IL-6 differs from the other cytokines discussed as it acts as both an anti-inflammatory mediator and macrophage activator [24]. IL-6 synthesis is initiated via multiple pathways including upregulation of NF-κB, CEBP and IL-1β [38,39,40,41,42,43,44,45]. As expected, we observe a strong LPS-induced response. We also observed a modifying effect of the particles on this response. Interestingly, unlike both quartz and haematite, magnetite had a moderate suppressive effect on LPS-induced IL-6 at lower doses. As previously mentioned, IL-6 plays an anti-inflammatory role in the lung, supressing overexpression of TLRs, including TLR-4 [46]; magnetite may have the capacity to prevent this response. We saw no effect of any particle on IL-6 production in the absence of LPS, which is surprising given the increase in IL-1β production. Taken together, these observations suggest the regulation of IL-6 production in response to particles, and the modifying effect of these particles on the LPS response, is complex [47].

In contrast to quartz, both magnetite and haematite reduced the phagocytosis of NTHi by THP-1 macrophages. Given that quartz typically induced higher levels of inflammation in these cells than the iron oxides, the impairment in NTHi phagocytosis seems to be uncoupled from the inflammatory response. While the mechanism is unclear from our study, macrophage dysfunction has a profound impact on airway health. For example, mice with depleted macrophages are more susceptible to experimental pneumonia due to a lack of bacterial clearance [48,49]. Accordingly, a reduction in macrophage phagocytotic capacity in commonly found in bronchiectasis and is hypothesised to pre-empt, and probably contribute to the development of, the disease [50]. This highlights the importance of macrophage function and points to a possible mechanism linking exposure to geogenic particles and an increased risk of severe bacterial infection.

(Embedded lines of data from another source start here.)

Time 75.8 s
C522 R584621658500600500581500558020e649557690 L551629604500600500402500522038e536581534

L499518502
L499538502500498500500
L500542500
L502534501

It is worth noting that some of the responses we observed in THP-1 cells were not replicated in the PBMC-derived macrophages. It is possible that this is due to the method of cell transformation. THP-1 were transformed using PMA, a commonly use protocol that yields an “M0” macrophage, whereas the GM-CSF used to transform the PBMC macrophages results in an “M1” phenotype. These phenotypic differences may impact on the phagocytic potential of the cells. Nonetheless, haematite still impacted NTHi phagocytosis in some strains in the PBMCs, suggesting that the impact of iron oxide is preserved across macrophage sub-types.

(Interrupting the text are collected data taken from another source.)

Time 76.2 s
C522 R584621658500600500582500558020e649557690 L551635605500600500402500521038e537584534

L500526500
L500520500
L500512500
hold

Limitations of the present study must be acknowledged. While we have investigated the effects and interactions of the two major components of geogenic PM on the cell response, silica and iron oxide do not fully represent geogenic PM in its entirety, nor do they fully represent the vast heterogeneity of naturally occurring geogenic PM. We chose to focus on silica and iron oxide as these are the two constituents that have shown the most robust correlation with negative health outcomes in previous studies [33,51]. Lastly, we utilised a commonly found cell line and transformed primary macrophages from the circulation, neither of which display the same phenotype as primary alveolar macrophages. However, the consistency of the inflammatory responses, and some of the phagocytosis response, in the different macrophage types we used suggests that it is likely that the effect of iron oxide particles we have shown is conserved across macrophages with different phenotypes.

5. Conclusions

The present study has confirmed the pro-inflammatory potential of inhalable quartz in macrophages, but importantly has also shown that haematite, the most common iron oxide found in the dusts affecting regional Australian Aboriginal communities, modifies the inflammation induced by a bacterial stimulus and the ability of macrophages to phagocytose NTHi. Haematite has long been viewed as a biologically inert particle due to its mild inflammatory profile. However, our results provide novel evidence that iron oxide suppresses NTHi phagocytosis which may contribute to the high burden of pathogenic respiratory NTHi infection in at-risk communities. This has important implications for all individuals exposed to iron-laden particulates.